Astronomy was the reigning passion. Not just a subscription to Sky & Telescope, mind you. A full-blown love affair with the stars. He downloaded star maps from NASA. He trudged the whole family across a frozen field in the dead of winter to watch a comet we could easily see from our own backyard. He drove to the mountains of rural Pennsylvania to track down one of the country’s experts on configuring telescopes, boned up on all the optics involved, determined which scope he could couple with a camera in order to do some astral photography and finally, after endless one-sided discussion, ordered a telescope. His only regret: that we had neither space nor money for the 12-incher he really wanted. Then we needed a vehicle to transport this thing, so we traded in our car (luckily the lease was up) for a station wagon, not because I’m a June Cleaver wannabe, but because as Marc happily pointed out, we could take the telescope on family vacations, like some bulky third child.

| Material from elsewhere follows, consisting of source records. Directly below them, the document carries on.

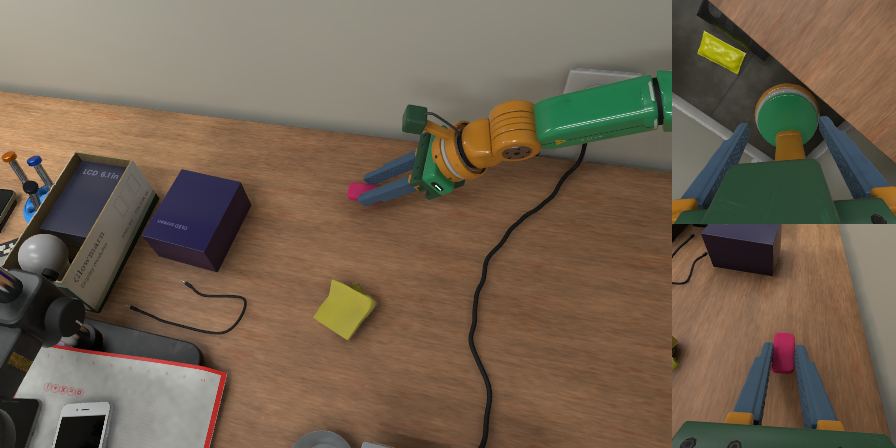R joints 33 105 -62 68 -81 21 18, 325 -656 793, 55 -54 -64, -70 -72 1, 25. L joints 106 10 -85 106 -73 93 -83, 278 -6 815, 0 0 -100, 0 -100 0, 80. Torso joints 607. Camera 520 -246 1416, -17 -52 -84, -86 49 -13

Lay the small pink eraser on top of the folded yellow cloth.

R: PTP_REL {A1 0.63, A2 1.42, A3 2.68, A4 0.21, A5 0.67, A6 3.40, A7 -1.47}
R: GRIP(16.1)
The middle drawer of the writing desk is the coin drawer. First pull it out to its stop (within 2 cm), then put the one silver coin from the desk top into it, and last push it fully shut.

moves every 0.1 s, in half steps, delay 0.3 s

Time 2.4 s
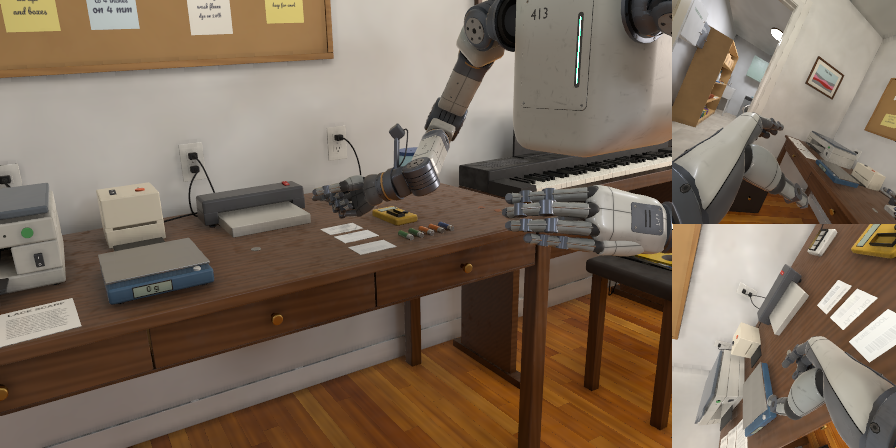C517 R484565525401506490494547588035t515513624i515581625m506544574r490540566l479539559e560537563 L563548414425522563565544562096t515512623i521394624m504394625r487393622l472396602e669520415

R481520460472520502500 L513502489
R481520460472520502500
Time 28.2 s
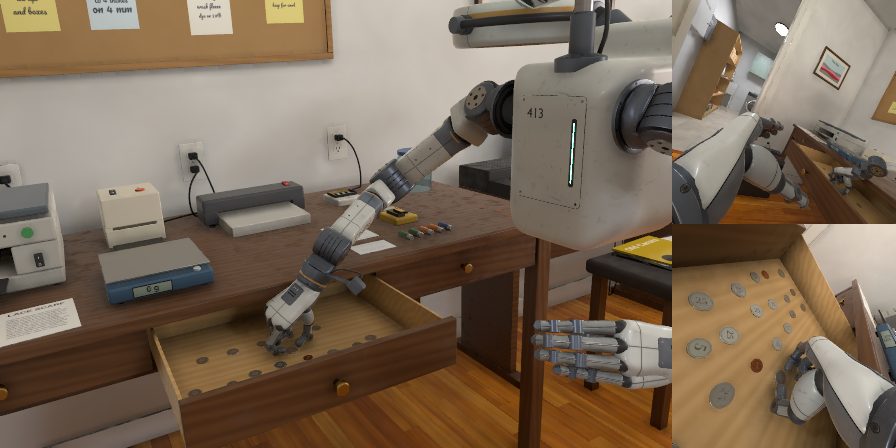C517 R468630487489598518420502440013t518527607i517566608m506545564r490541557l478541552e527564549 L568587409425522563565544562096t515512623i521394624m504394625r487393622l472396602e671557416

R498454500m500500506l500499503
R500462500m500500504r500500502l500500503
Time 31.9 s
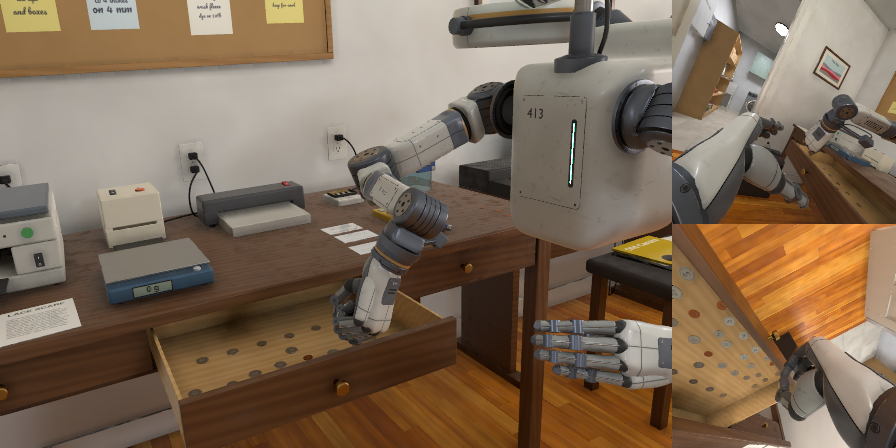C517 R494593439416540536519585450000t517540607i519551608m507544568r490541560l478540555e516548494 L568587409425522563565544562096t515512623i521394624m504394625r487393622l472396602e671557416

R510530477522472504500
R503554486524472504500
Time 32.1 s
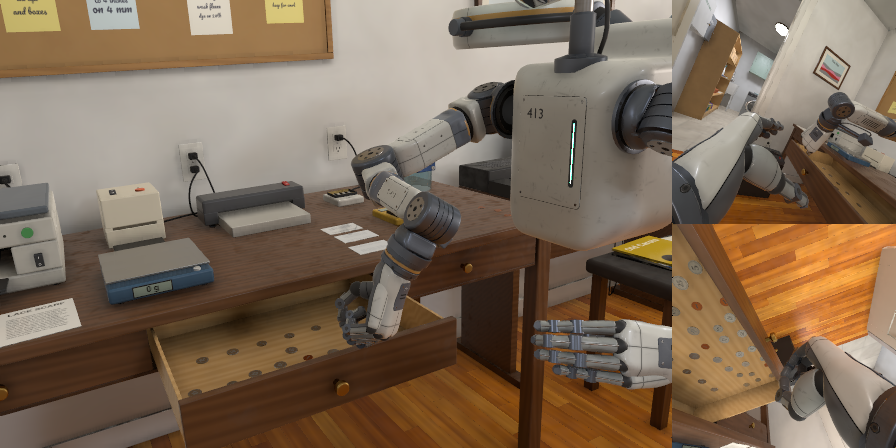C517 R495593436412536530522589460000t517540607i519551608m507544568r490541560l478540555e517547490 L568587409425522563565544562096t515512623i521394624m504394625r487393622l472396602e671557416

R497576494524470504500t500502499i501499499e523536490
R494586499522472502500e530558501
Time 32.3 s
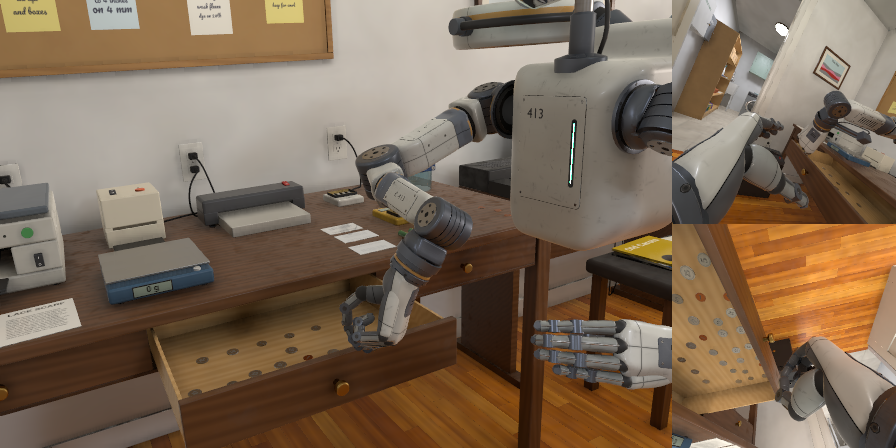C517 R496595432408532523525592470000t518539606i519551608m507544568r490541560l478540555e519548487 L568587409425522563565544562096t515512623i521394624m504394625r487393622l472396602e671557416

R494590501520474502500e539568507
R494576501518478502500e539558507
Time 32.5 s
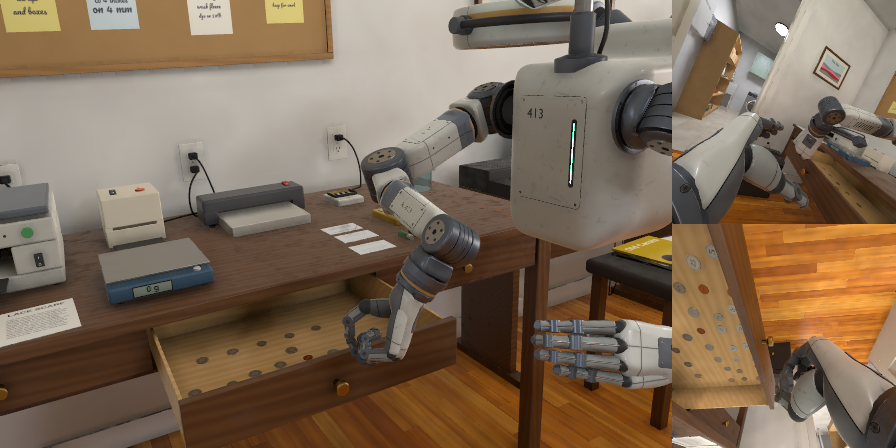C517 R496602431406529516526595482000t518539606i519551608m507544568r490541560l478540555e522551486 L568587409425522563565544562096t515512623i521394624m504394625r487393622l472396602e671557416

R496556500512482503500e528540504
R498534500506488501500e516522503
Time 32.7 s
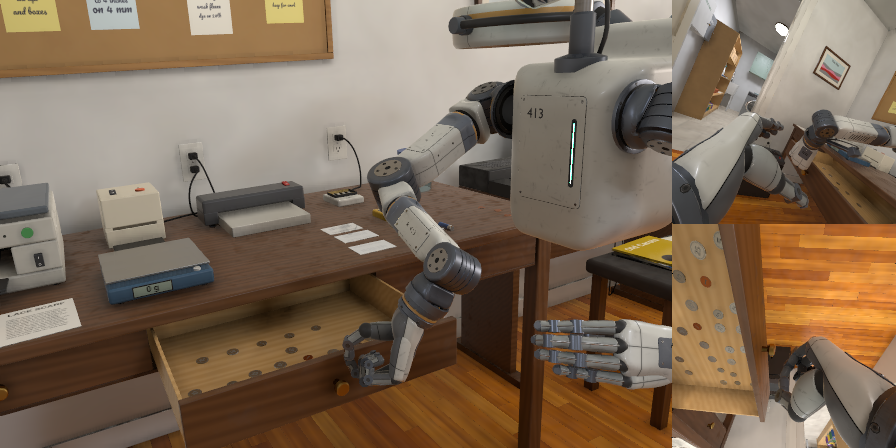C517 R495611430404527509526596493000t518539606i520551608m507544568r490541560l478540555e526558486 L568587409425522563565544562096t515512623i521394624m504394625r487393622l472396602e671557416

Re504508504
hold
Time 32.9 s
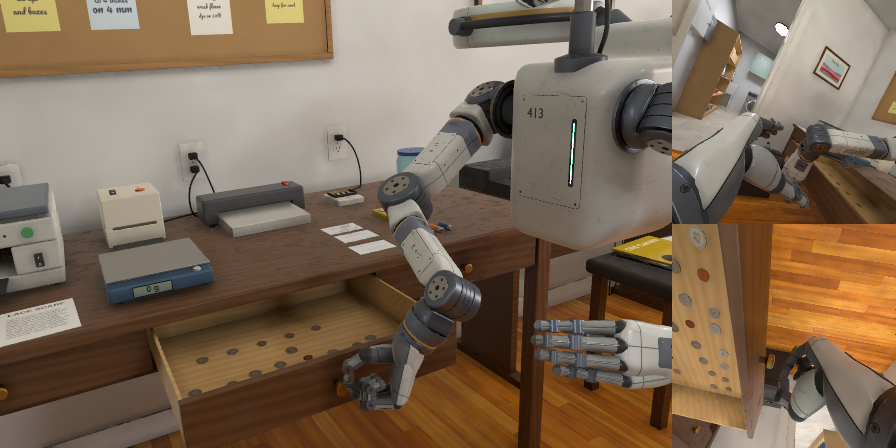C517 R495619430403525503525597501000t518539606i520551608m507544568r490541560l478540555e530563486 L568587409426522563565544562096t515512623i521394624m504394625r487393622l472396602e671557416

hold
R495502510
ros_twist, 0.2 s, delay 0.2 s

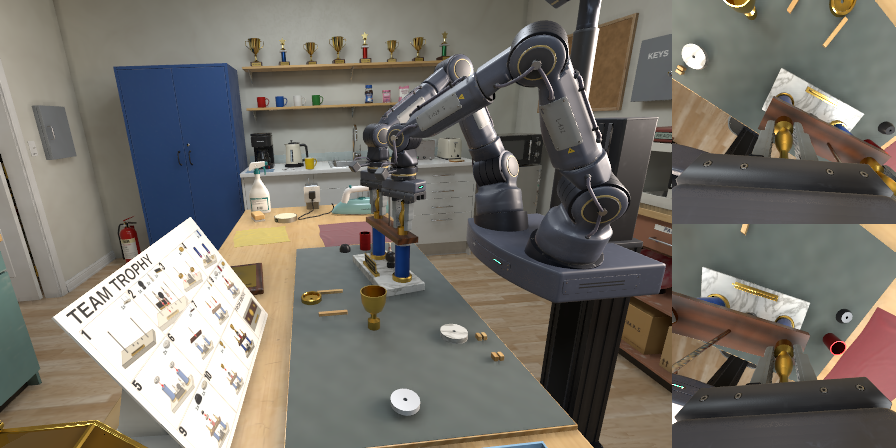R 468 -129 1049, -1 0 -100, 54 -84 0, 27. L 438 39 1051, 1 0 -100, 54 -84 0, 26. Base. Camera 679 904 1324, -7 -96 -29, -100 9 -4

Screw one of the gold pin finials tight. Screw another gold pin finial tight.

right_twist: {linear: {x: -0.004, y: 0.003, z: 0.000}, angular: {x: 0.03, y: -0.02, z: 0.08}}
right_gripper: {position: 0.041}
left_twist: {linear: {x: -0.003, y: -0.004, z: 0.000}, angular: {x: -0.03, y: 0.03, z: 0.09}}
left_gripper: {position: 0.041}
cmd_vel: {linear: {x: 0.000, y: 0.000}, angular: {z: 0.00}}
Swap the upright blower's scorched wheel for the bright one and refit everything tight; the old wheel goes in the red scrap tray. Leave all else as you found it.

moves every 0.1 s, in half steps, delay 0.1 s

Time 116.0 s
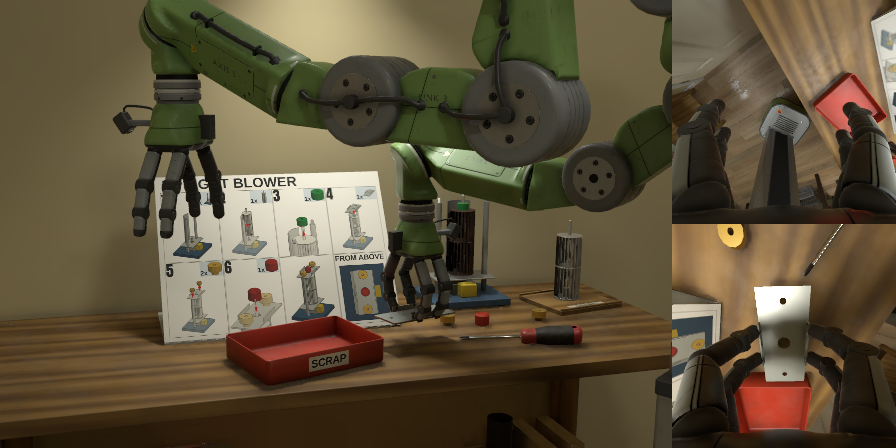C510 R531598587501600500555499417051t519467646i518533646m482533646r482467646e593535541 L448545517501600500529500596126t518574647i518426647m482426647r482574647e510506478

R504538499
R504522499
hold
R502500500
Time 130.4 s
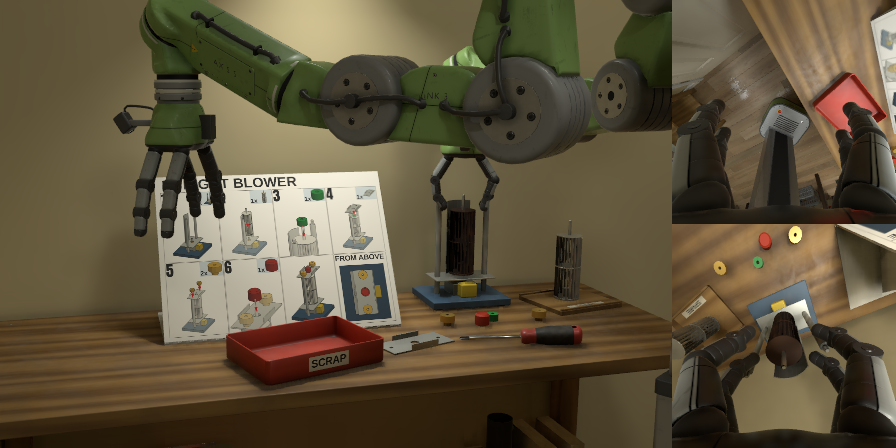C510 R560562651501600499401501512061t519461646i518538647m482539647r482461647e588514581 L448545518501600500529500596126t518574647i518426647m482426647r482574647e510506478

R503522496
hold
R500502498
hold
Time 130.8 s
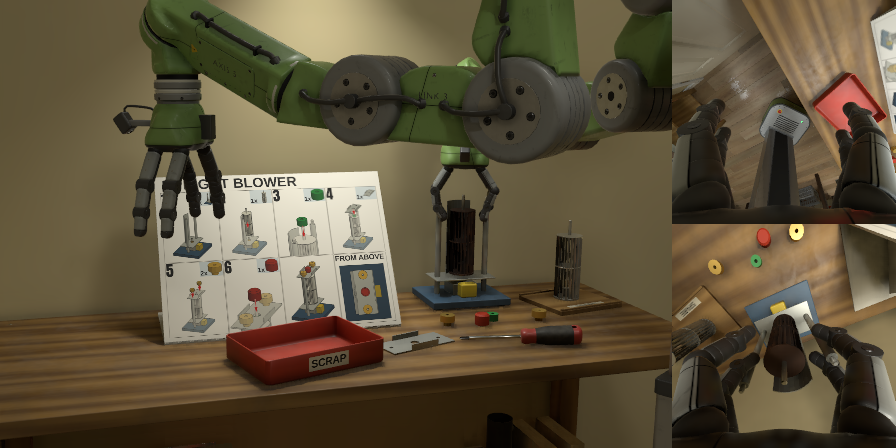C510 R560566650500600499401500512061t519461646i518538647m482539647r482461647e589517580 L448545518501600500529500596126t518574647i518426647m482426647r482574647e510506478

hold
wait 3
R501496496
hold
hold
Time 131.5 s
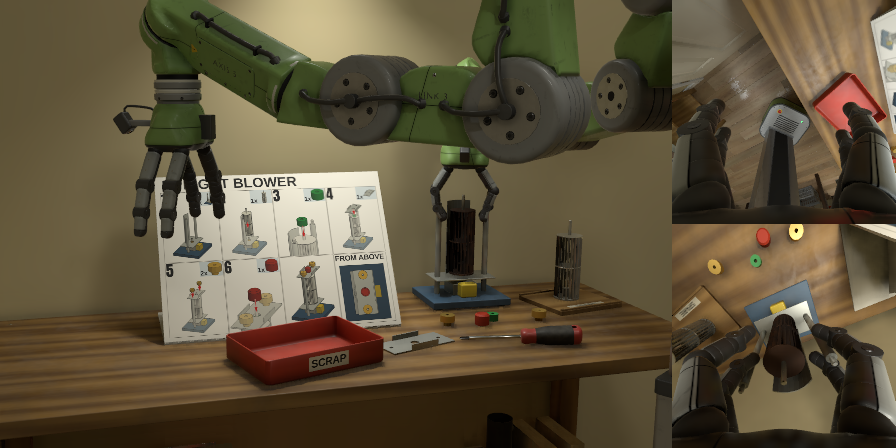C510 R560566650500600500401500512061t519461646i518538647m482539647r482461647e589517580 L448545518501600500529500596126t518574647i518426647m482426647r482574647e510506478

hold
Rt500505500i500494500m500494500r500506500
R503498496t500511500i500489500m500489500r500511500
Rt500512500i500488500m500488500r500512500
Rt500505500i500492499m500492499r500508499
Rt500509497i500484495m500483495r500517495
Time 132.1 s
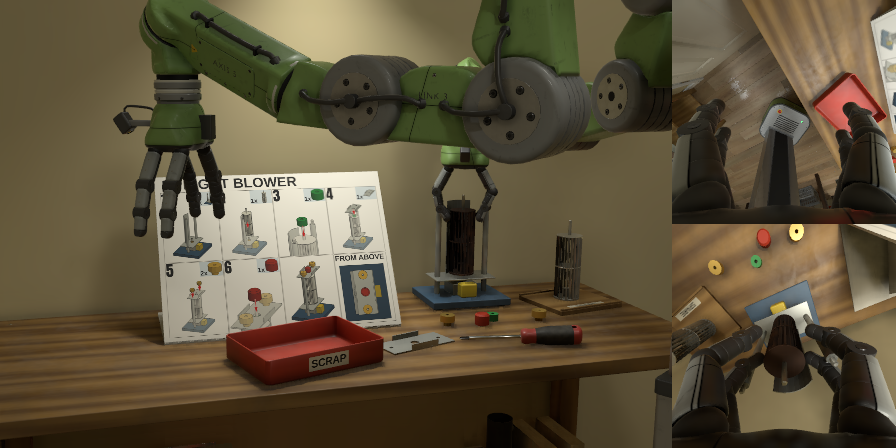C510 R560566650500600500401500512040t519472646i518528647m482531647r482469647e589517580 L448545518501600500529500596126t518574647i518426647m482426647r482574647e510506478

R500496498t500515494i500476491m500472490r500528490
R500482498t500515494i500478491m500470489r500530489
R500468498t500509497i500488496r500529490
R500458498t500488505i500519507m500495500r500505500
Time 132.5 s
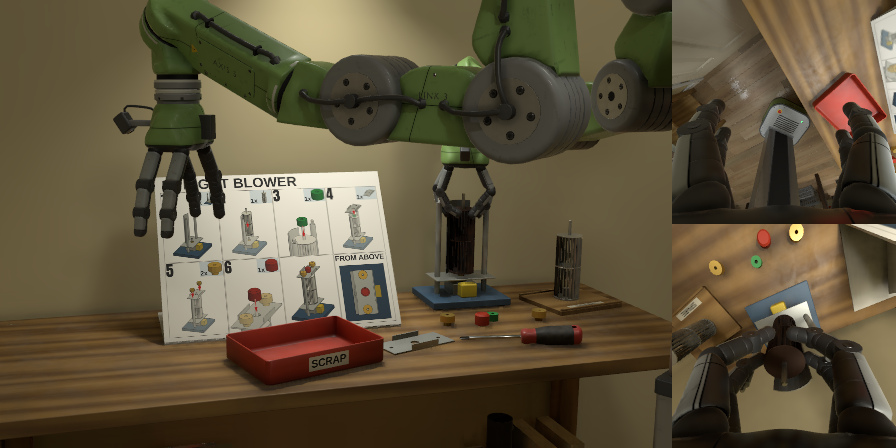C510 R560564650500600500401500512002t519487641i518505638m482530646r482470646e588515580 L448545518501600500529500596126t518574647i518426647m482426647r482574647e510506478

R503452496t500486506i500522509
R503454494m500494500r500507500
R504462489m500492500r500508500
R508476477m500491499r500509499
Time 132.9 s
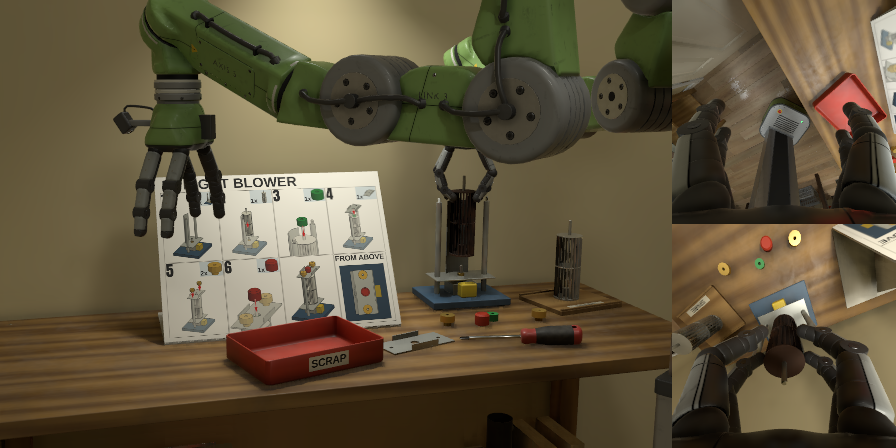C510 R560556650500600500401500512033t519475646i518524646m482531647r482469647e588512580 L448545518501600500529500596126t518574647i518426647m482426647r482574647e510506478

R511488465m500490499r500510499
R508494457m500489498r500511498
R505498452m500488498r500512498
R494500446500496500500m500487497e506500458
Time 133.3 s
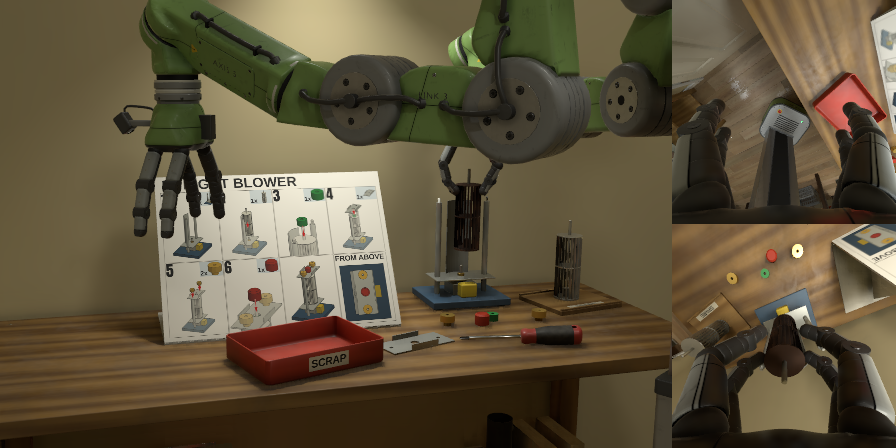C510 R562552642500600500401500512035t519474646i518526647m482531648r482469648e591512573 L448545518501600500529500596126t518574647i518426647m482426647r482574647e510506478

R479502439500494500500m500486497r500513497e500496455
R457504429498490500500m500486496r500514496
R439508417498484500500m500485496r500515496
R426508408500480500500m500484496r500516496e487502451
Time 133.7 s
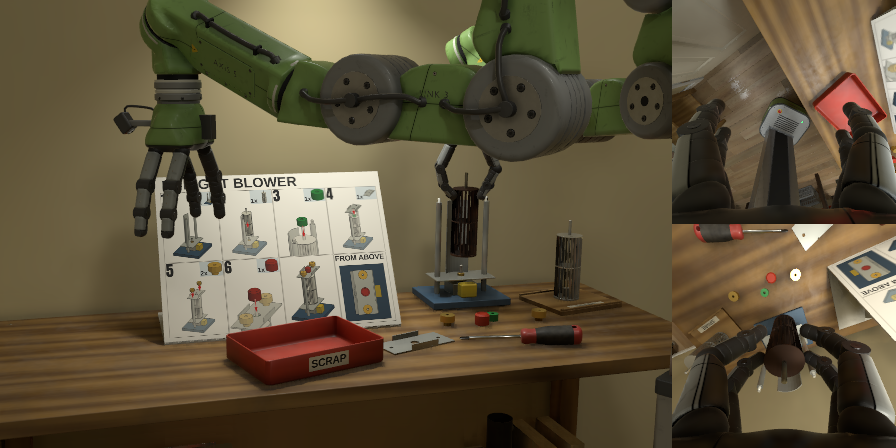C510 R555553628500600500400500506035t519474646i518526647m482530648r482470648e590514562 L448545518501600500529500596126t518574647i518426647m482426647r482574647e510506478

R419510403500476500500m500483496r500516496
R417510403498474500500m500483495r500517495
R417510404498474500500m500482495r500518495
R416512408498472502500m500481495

And the passion before that? I like to think of that as the Year of the Rowing Machine, when every night I would listen to him recount how many meters he’d rowed, watch him faithfully record them on the spreadsheet he’d set up on the computer and hear again and again how close he was to the 10 million meter mark. Every night at 10:30, you’d find him in the basement, lashed to the machine like Ben-Hur, the TV turned up way too loud so he could hear it over the rhythmic sound of a machine that breathed like bellows, a metallic lung whirring shuuuush, shuuuush.

Instead of anniversaries, this is how I chart the passage of our lives together: the Year of Arctic Exploration. Arthurian Romance. Glacial Geology. Fractals. Chaos Theory. And then there was Kafka. It began innocently, with our hand-in-hand stroll through an exhibit of Kafka photos and memorabilia at the Jewish Museum, and then progressed to full-blown purchasing madness. Every book Kafka ever penned. All the Kafka biographies. Photo essays on Prague. Kafka’s letters. Kafka’s friends’ letters. You get the idea.

What will this year bring, I wonder. Ancient Sumerian texts? Thermal oceanography? Conversational Urdu? The Monkey chants of New Guinea? Marc offers a clue. “When I’m done with China, maybe I’ll do India,” he says. Uh oh. Time for chicken vindaloo. Break out the Ravi Shankar records.

He brings this passion to everything: me, our marriage, our children, his work. This was the intensity that first drew me in. So what do you do if the flavor of the month, the passion of the moment, leaves you cold? You listen. Because you know that were it reversed, he would listen to you. And you realize that he doesn’t drink, gamble, smoke or womanize, and that you always know exactly where he is. Because he’s your best friend, lover and companion, the guy who in the aftershock of an early morning earthquake, could still turn to you in bed and ask, “Did the earth move for you too?”

Bring on the garam masala, the Bhagavad Gita, and to India I will go. Because you know what? I wouldn’t miss it. Not for all the tea in China.